He thought this, and at the same time looked at his watch to reckon how much they threshed in an hour. He wanted to know this so as to judge by it the task to set for the day.

`It'll soon be one, and they're only beginning the third sheaf,'

thought Levin. He went up to the man who was feeding the machine, and shouting over the roar of the machine, he told him to feed it more slowly.

`You put in too much at a time, Fiodor. Do you see - it gets choked, that's why it isn't getting on. Do it evenly.'

Fiodor, black with the dust that clung to his moist face, shouted something in response, but still went on doing as Levin did not want him to.

Levin, going up to the machine, moved Fiodor aside, and began feeding the machine himself.

Working on till the peasants' dinner hour, which was not long in coming, he went out of the barn with Fiodor and fell into talk with him, stopping beside a neat yellow sheaf of rye laid on the threshing floor for seed.

Fiodor came from a village at some distance from the one in which Levin had once allotted land to his co-operative association. Now it had been let to the innkeeper.

Levin talked to Fiodor about this land and asked whether Platon, a well-to-do peasant of good character belonging to the same village, would not take the land for the coming year.

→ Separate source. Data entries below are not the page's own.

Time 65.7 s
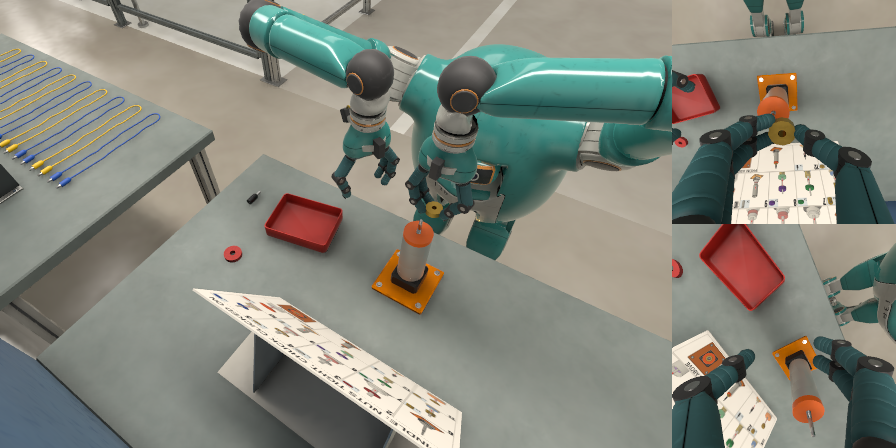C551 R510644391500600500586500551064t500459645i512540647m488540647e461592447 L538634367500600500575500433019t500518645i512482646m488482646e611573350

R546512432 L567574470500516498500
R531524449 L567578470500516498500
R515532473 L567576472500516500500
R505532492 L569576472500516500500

`It's a high rent; it wouldn't pay Platon, Konstantin Dmitrich,'

answered the peasant, picking the ears off his sweat-drenched shirt.

`But how does Kirillov make it pay?'

`Mitukha!' (So the peasant called the innkeeper in a tone of contempt.)`You may be sure he'll make it pay, Konstantin Dmitrich! He'll get his share, however he has to squeeze to get it! He's no mercy on a peasant.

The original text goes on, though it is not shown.